Most of us don’t like going to the dentist, asking the electrician to repair something at home or taking the car to the mechanic. There is an obvious benefit to completing the action – such as when the toothache goes, when you turn on the lights you won’t get zapped or the car now starts first time and runs well. The discomfort of paying the bill is temporary and while you might say that you hate doing it, you don’t wish any ill will on the dentist, electrician or mechanic, assuming they do their job well.

It’s not hard to understand why victims of crime and their families could express feelings of ongoing and deep seated hate towards the perpetrator of the crime, as the victims lives have been irrevocably changed. From psychological problems through long-term injuries to the untimely death of a loved one, the victims of crime have to make adjustments that can be blamed on the criminal. There is no ‘coming back’ to a prior state here either. Six months after you get the car fixed and it’s still running well you’ve probably forgotten about the temporary hole in your bank account. Those who have been victims of criminal actions don’t have that luxury.

ABC News recently published an article about a restorative justice program in Victoria. In the program and after assessment by trained councillors, victims of crime and the convicted criminal meet in controlled circumstances to talk through their feelings. The article gives some examples of meetings that have occurred where both parties spent hours together, crying and resolving a lot of the anger and hate they had been carrying for years. Both the victim and the criminal usually benefit. The Victorian Law Reform Commission has recommended that there be a legislative basis for restorative justice be considered as an alternative to criminal trials as

“The criminal justice system often doesn’t give justice to victims-survivors, not every victim-survivor wants the perpetrator to go to jail – particularly where the perpetrator is a family member,”

While some may want some members of the former government to go to jail for perceived failures, that’s not going to happen. Neither is the opportunity for restorative justice where you might sit down with a former minister in a controlled environment and talk about how their decisions affected and hurt you. Luckily, there are alternatives to holding onto the feelings of hate which will probably help make you a better person.

The residents of Lismore in Northern New South Wales have had a pretty rough year. Multiple floods have destroyed a considerable area of their community, disrupting lives in all sorts of ways. One of the three high schools in Lismore was flooded and Year 12 students lost a lot of time and material that would have been used in the usual course for assessment. It didn’t stop them excelling in their final school results or having the rite of passage that is the school formal.

A hard-working group of teachers sought out a venue, decorated it, arranged catering and made sure families were able to afford tickets, while the charity Thread Together ensured every student had a brand new dress or suit to wear.
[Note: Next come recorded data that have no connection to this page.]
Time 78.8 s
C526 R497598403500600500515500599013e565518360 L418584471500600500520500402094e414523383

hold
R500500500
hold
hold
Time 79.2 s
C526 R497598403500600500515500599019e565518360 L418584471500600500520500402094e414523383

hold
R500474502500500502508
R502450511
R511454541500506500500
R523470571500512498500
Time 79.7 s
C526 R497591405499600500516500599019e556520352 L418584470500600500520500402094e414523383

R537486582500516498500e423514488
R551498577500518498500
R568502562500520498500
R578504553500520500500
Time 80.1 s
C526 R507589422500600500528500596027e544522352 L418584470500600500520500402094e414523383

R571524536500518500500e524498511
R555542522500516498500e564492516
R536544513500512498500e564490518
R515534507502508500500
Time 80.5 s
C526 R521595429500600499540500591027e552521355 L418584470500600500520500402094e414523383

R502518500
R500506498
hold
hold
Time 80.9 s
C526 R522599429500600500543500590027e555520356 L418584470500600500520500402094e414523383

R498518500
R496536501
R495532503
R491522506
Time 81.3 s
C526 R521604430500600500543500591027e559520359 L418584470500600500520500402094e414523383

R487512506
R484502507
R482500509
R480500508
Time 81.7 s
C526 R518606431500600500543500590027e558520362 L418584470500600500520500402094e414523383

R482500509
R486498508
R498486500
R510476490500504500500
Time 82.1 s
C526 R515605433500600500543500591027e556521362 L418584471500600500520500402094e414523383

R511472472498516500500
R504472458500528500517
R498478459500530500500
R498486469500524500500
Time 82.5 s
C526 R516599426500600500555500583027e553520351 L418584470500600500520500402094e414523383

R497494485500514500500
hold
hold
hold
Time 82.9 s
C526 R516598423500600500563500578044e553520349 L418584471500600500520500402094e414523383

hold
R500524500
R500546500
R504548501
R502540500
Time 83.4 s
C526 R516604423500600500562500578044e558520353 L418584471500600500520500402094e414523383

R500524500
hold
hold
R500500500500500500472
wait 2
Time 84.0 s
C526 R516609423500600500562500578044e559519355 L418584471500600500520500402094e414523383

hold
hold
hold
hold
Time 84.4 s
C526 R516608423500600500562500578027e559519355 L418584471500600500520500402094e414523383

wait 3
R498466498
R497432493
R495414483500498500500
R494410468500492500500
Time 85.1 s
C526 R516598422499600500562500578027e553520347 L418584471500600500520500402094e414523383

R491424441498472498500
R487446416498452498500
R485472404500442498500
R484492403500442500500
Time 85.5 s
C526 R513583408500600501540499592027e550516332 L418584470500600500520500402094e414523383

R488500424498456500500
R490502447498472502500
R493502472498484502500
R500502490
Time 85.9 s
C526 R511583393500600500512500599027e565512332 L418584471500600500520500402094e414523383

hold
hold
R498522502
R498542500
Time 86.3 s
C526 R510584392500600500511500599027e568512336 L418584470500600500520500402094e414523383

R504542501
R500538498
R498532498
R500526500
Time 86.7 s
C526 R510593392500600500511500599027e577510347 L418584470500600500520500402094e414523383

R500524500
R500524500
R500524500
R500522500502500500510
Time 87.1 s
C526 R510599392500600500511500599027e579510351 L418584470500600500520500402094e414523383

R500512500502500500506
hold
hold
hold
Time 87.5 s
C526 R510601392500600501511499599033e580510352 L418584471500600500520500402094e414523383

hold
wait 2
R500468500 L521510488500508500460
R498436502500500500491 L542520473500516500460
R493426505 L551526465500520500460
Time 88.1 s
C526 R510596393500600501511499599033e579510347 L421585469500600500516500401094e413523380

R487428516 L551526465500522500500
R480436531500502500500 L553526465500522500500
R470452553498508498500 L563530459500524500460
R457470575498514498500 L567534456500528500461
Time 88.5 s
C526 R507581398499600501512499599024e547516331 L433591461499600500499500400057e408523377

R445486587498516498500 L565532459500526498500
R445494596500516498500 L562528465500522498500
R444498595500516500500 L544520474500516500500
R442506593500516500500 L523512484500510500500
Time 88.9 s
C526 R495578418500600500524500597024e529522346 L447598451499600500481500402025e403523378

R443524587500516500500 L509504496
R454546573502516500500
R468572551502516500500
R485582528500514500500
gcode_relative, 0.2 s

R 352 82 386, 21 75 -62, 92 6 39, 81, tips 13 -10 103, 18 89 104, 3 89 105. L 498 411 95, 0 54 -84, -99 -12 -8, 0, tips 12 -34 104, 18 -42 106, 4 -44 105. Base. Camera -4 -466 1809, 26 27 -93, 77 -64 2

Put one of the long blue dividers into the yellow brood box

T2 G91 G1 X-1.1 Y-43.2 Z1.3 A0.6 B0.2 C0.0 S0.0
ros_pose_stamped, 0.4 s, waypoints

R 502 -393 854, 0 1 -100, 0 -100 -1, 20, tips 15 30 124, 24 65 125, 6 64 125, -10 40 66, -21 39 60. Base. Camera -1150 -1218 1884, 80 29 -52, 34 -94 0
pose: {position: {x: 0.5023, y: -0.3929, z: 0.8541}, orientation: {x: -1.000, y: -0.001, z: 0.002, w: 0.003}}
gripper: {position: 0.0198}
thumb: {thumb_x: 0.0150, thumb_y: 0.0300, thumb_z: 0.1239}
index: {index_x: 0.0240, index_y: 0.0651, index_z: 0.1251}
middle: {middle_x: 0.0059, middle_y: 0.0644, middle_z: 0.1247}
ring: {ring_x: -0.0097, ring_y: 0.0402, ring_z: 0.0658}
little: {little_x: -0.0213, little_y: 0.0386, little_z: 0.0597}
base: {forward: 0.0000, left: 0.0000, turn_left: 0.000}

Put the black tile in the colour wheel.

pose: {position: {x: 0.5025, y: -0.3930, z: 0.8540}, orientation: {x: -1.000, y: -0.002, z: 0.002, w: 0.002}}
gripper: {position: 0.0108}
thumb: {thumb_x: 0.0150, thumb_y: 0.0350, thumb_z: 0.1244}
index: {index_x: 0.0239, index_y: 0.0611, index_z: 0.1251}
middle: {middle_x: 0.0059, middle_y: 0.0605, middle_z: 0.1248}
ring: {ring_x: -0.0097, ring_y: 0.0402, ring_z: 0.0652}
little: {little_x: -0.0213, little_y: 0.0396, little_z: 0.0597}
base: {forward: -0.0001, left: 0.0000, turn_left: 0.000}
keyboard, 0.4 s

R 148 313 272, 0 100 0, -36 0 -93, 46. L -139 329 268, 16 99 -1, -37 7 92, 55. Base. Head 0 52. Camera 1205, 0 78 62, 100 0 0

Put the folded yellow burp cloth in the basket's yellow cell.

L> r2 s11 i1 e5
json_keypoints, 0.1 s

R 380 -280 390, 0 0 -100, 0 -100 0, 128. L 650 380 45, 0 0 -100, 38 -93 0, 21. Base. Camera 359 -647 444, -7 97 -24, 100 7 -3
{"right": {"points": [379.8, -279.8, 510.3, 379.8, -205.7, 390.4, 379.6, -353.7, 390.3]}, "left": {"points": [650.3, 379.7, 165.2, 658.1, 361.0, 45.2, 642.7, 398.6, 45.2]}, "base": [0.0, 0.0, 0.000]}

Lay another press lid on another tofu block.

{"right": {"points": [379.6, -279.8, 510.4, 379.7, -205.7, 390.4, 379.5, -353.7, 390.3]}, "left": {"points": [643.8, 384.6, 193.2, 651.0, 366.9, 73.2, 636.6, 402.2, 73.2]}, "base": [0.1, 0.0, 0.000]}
Over 60 students were outfitted across the three schools. The month before the formal, a styling session was held with dresses from Bec and Bridge and suits from Tarocash, while RM Williams and Wittner provided boots and heels, respectively. This meant each student could find an outfit to suit their personal taste. “The quality is so nice,” said school captain Connor McDougall. “It was really, really generous of Thread Together to do this for us.”

John Eakin, the year 12 adviser at Richmond River High, says his cohort are “kids that just missed out on so many enjoyable parts of school”. So it was particularly special to see them have, “a night they deserved”.

Also recently on the ABC News, there was an article about a young woman who had achieved what she thought was going to be her dream career as a F1 engineer. All it really did was give her depression and anorexia. Her father flew to Europe to bring her home and she sought treatment. The young woman now owns a chain of croissant bakeries in Melbourne and Sydney where customers queue out the door on a daily basis and her story is here.

Finding a new path and helping others isn’t solely a thing for individuals, large corporations practice giving to others as well. A number of organisations will contribute paid time for their staff to work with a non-profit organisation that gives to the community. Kmart has a ‘Giving Tree’ in every store for the public to donate a present to those that are less fortunate at Christmas. Across Australia, Bunnings donates infrastructure to community organisations as diverse as dance schools and Lions Clubs to make money from the ‘traditional’ sausage sizzle. Giving isn’t solely an Australian thing either, Canadian airline Westjet has been organising “Christmas Miracles” for a decade and publishing them on their Youtube Channel – the latest one is here.

Whether it be helping to organise a rite of passage for flood affected Year 12 students in Lismore to donating a lot of Canadian Dollars to various charities, there is a lot of good in the world. The people standing behind the BBQ at your local Bunnings next weekend aren’t making a cent for themselves from their labours, neither are those that volunteer to serve Christmas dinners to the residents of homeless shelters, run the local school’s swimming club or those who patrol our beaches for Surf Lifesaving Australia. Yet they come back to do it, time and time again. They must get some satisfaction and joy from helping others.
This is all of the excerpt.